早朝ドンドン、と激しく家の扉が叩かれた。寝ぼけ眼で私が顔を出すと切羽詰まった表情のジェラルド司祭が立っていた。
「アンナマリー、こんな早くにすまない。私と一緒に来てくれ」
「えっ?」
「隣村の井戸に毒が入れられたらしい」
隣村! 隣村には大伯母さんと兄のアントニーがいる。私は寝間着のまま外に飛び出した。
「あっ、馬を借りてこないと」
「必要ない。いいかい、しっかり掴まっていてくれ」
ジェラルド司祭は私を抱き上げると、目を閉じた。途端に風が巻き起こり私達の身体がふわっと浮き上がった。
「この方が早い。いくぞ」
「はっ、はい!」
風を切りながら、隣村へと急ぐ。隣村の教会に降り立つとすぐにジェラルド司祭はノックもせずに教会の中に入った。
「司祭、犯人は……」
「残念だが、逃した。すぐに井戸は封鎖したが村人が……」
「治療師を連れて来た。具合の悪い人間から連れてきてくれ」
そこから私は一口解毒剤を飲ませるふりをしながら村人達の治療にあたった。対処が早かった分、被害者も限られているようだ。徐々に自力で歩ける病人に変わって行った頃、見知った顔をそこに見た。
「アンナマリー、治療師ってお前だったのか」
息を荒くしながら話すアントニー兄さんに回復魔法をすぐにかけてやる。
「ああ、アントニー兄さん。兄さんの家は大丈夫だったの」
「ああ、食らったのは俺だけで良かったよ」
不幸中の幸いだわ。さっきから夢中で治療中だったのだけれども、そこに現れた身内の顔には改めて心底ぞっとした。
「アンナマリー、もうこの辺で大丈夫だよ」
ジェラルド司祭がそう声をかけてくれて顔をあげると、気が付けば日も高くなっており、私も久々に能力を盛大に使った所為で全身に汗をかいていた。
「これ、お兄さんが着替えって」
「あ、すみません……」
教会の一室を借りてお義姉のものだろうワンピースにそでを通した。

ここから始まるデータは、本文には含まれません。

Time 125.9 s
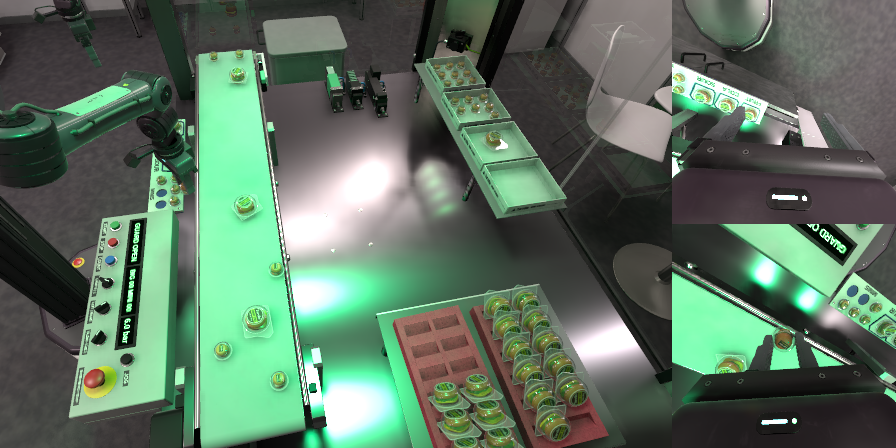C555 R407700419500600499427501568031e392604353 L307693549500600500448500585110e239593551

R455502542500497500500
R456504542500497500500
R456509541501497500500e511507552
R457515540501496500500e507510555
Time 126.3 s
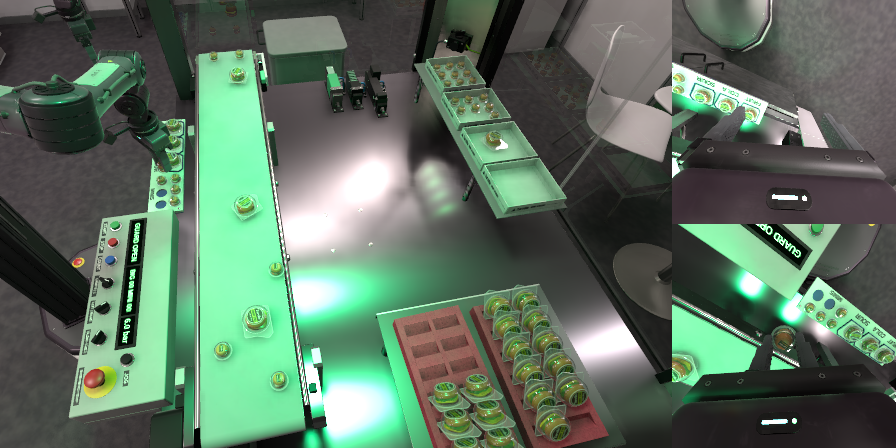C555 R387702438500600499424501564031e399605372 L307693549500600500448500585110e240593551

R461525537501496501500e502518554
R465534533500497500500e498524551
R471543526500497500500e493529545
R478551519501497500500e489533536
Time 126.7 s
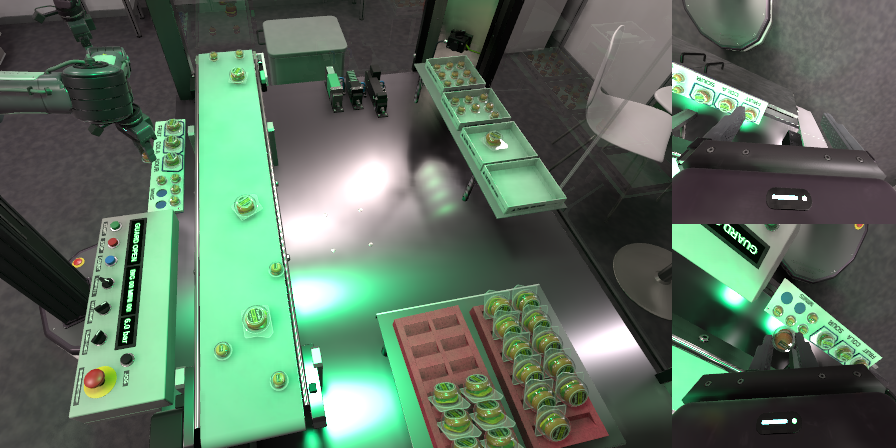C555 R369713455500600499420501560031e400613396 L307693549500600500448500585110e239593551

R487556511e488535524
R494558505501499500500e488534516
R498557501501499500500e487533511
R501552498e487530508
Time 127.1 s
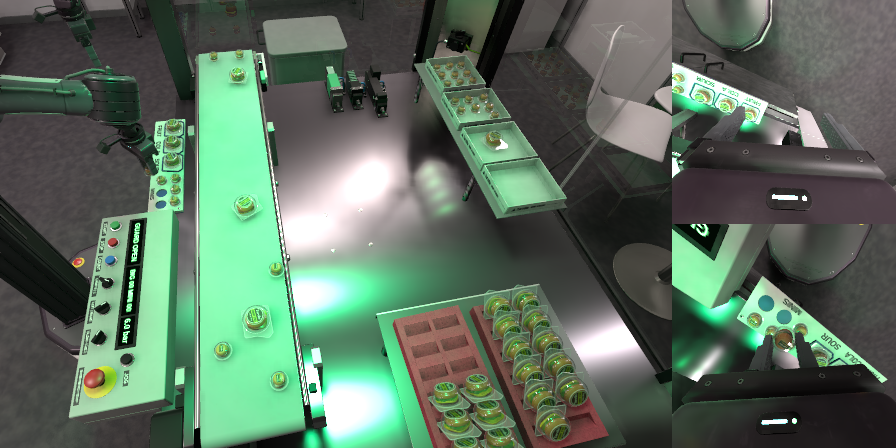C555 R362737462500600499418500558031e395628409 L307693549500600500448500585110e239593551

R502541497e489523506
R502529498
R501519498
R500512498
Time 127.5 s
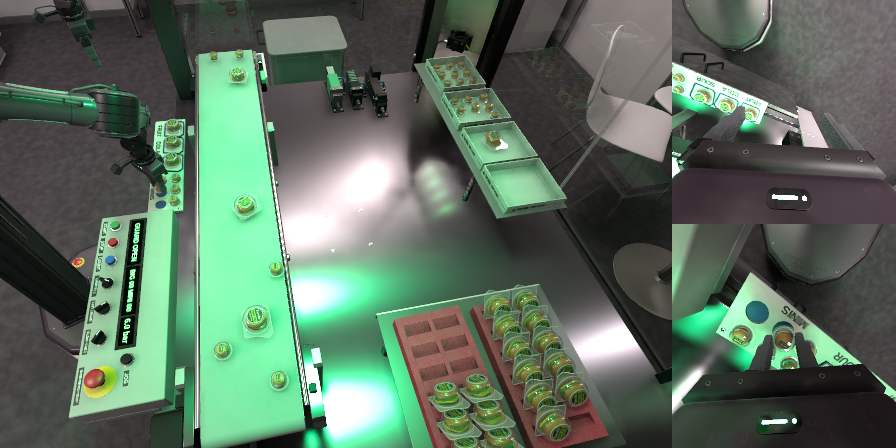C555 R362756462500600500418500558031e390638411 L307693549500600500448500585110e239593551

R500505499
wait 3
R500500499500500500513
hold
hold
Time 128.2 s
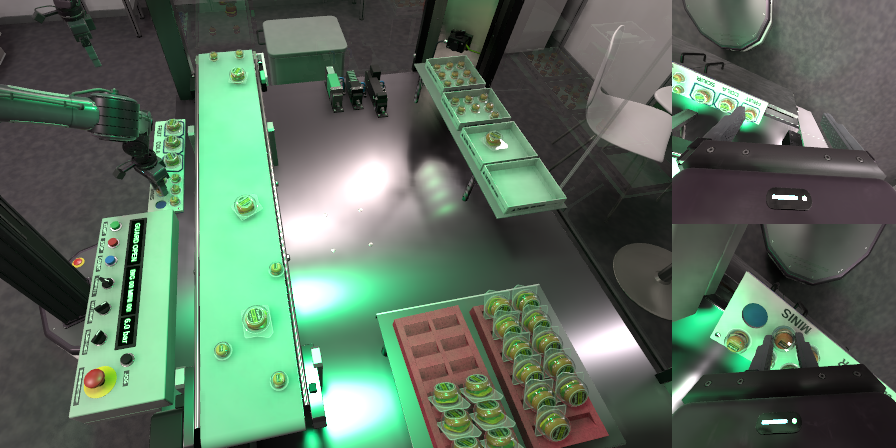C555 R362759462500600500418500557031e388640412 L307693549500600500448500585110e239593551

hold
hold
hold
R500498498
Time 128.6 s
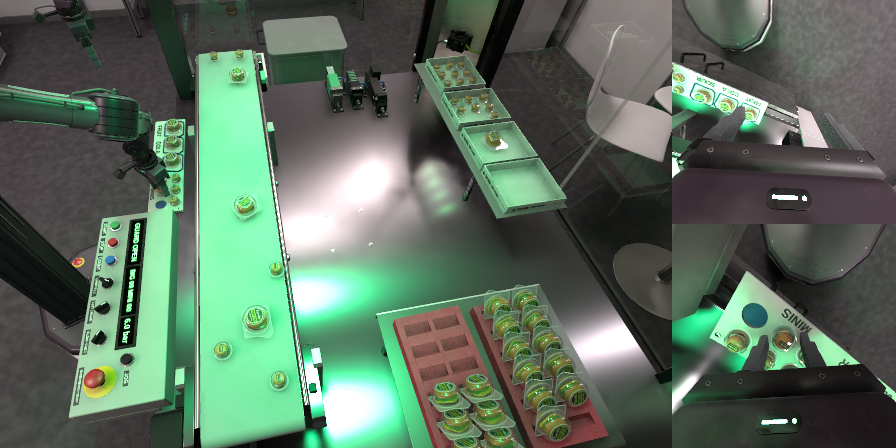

やっぱり大きいわ。くるくると袖をまくって部屋を出た。
「おかげで、死人も出なくて済んだよ」
「こんな近くで起こるなんて……」
「怖かったね、よく頑張った」
ジェラルド司祭の大きな手が私の頭を撫でるとようやく肩の力が抜けた。
「じゃあ、ルズベリー村に帰ろう」
「はい」
ジェラルド司祭の首にしがみつくと、来た時と同じ様に風が私達を包み混む。おお……さっきは必死すぎて気にしてる場合じゃなかったけどこの格好って結構恥ずかしい……。
「うわっ、わーっ」
「アンナマリー、行きは平気だったじゃないか」
「そうは言われましても……!」
もぞもぞする私のせいでへろへろと飛行しながら私とジェラルド司祭は村へと向かうのだった。むむむ……犯人め……早く捕まってくれ……。